George James Lewis
Australian Businessman
George James Lewis was born in Leith, Scotland in 1843, the only son of the Rev. James Lewis, a Senior Minister of St John’s Freechurch, Leith, and his wife, Marion Wyld. He had three older sisters, Marion, Margaret and Catherine Isabella born between 1837 and 1842, and one younger sister Alice Turnbull, born in 1849.
In about 1860, three years after leaving the Edinburgh Academy where he was a boarder between 1854 and 1857, and aged just 16 or 17 George set off to seek his fortune in Australia. According to newspaper reports in 1937, he had just 29 shillings in his pocket.
As reported on his gravestone he had gone to join “Brown & Co the first house of business to be started in Sydney”1. At the time one of the partners in the company was his uncle Edward Wyld who was willing to give the young George a “chance”. The chance paid off and George eventually became a partner in Brown & Co, Wine and Spirit Merchants, with premises in Sydney and London.

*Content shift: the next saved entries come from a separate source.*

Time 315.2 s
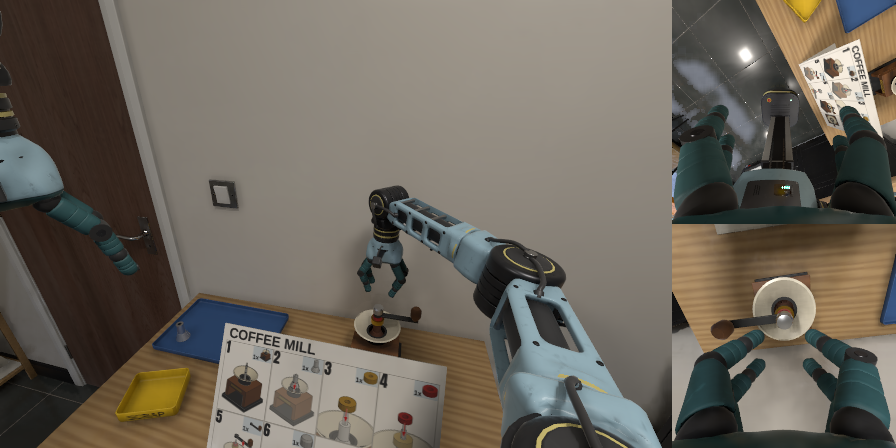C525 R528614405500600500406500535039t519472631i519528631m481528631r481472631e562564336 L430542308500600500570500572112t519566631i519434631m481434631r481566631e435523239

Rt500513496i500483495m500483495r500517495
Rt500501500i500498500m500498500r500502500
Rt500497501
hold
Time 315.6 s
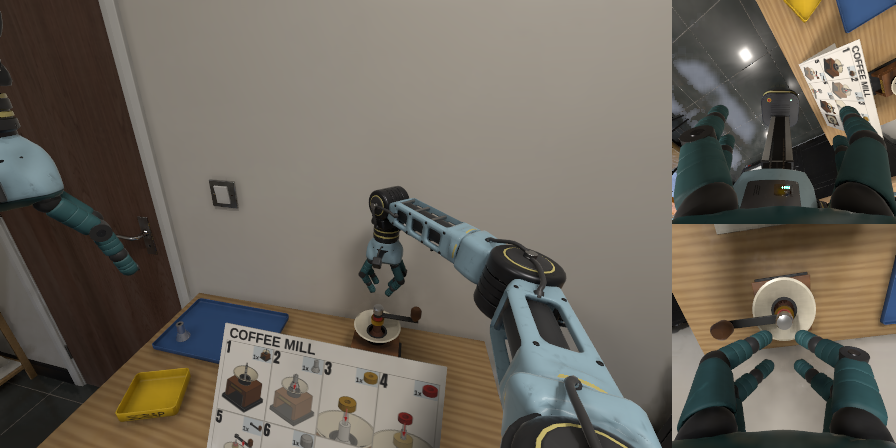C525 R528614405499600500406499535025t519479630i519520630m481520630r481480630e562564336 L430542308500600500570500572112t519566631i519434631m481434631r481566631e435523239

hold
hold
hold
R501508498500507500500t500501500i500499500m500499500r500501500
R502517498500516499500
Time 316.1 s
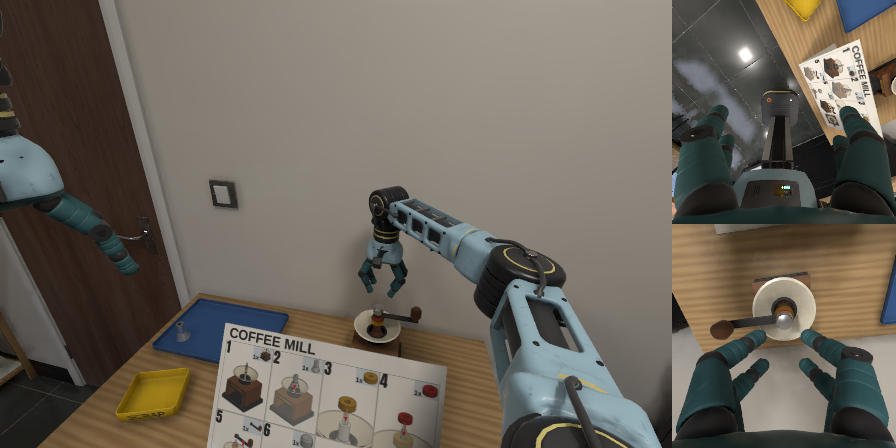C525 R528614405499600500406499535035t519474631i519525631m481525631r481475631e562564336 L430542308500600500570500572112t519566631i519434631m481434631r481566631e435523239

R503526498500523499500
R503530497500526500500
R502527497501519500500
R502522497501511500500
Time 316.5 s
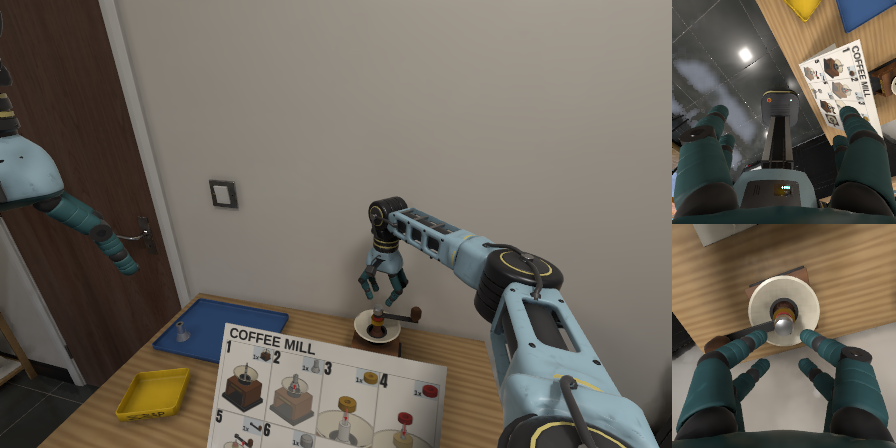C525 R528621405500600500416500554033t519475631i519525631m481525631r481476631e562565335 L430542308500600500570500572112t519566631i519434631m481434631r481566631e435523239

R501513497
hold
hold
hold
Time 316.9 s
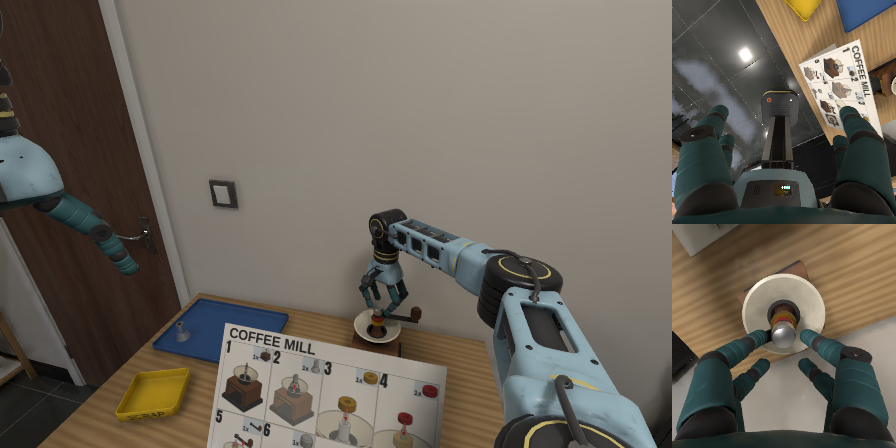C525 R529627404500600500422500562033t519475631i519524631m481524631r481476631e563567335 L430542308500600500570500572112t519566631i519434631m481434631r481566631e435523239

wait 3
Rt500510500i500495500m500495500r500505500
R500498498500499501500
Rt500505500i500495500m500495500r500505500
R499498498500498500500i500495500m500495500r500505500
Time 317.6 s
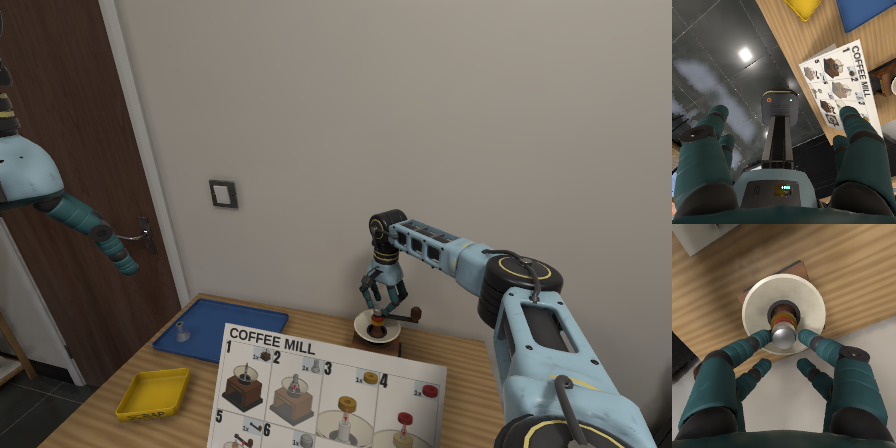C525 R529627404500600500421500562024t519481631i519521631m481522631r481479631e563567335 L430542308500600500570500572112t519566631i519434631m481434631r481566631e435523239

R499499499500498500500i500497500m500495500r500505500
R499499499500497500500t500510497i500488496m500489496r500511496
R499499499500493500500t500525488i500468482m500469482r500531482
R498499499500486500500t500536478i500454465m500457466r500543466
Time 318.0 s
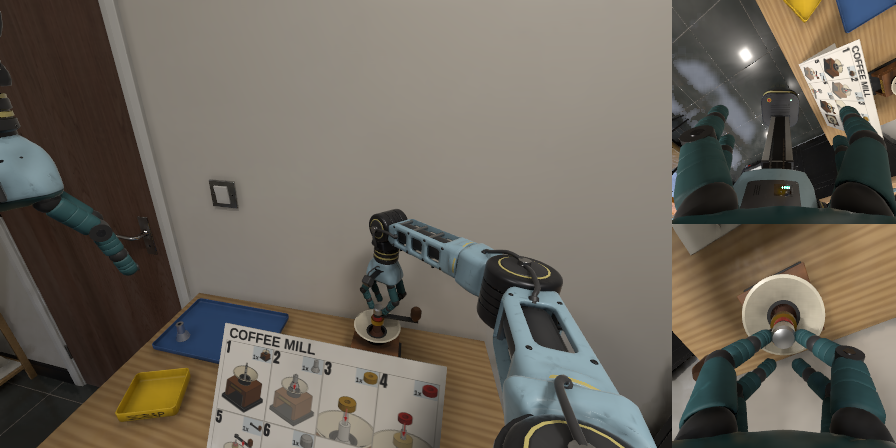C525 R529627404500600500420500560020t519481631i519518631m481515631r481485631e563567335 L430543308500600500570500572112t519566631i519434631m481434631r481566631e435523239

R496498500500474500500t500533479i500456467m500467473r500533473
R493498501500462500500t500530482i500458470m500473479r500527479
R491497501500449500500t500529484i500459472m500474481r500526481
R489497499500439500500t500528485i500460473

George never married and remained in Australia for just over 30 years, only returning to England sometime in the 1890s and eventually taking up residence at 32 Broadwater Down, Tunbridge Wells which he purchased in December 19221. However, census returns between 1901 and 1921 show him already living there with two of his unmarried sisters, Margaret and Catherine, until their respective deaths in 1917 and 1923.
At the age of 93 George died on 28th August 1937 leaving an estate with a gross value of £117,253 12s 8d in the UK and just over £43,000 in New South Wales. His death was reported and commented on both here and in the newspapers in Australia.
The reason for such extensive coverage of his death was the contents of his will. George never forgot the generosity shown to him by his uncle and, although Edward Wyld had died in Denham, Buckinghamshire in 1887, his surviving children were left £6,000 to be shared equally amongst them.
In Australia the three children of his cousin, George Herbert Wyld, were left £5,000 worth of shares in the firm then called “Harbottle, Brown & Co”, of 21 Lang Street, Sydney. George Herbert Wyld, who had also been sent to Australia at a young age, was the son of his mother’s brother George Wyld.
These legacies aside, George James Lewis also left legacies of varying value to other members of his family, his servants, Tunbridge Wells Hospital, the Scouts and other business connections in Australia.
George was buried next to his two sisters, on 1st September 1937, in Section B12 plot 337.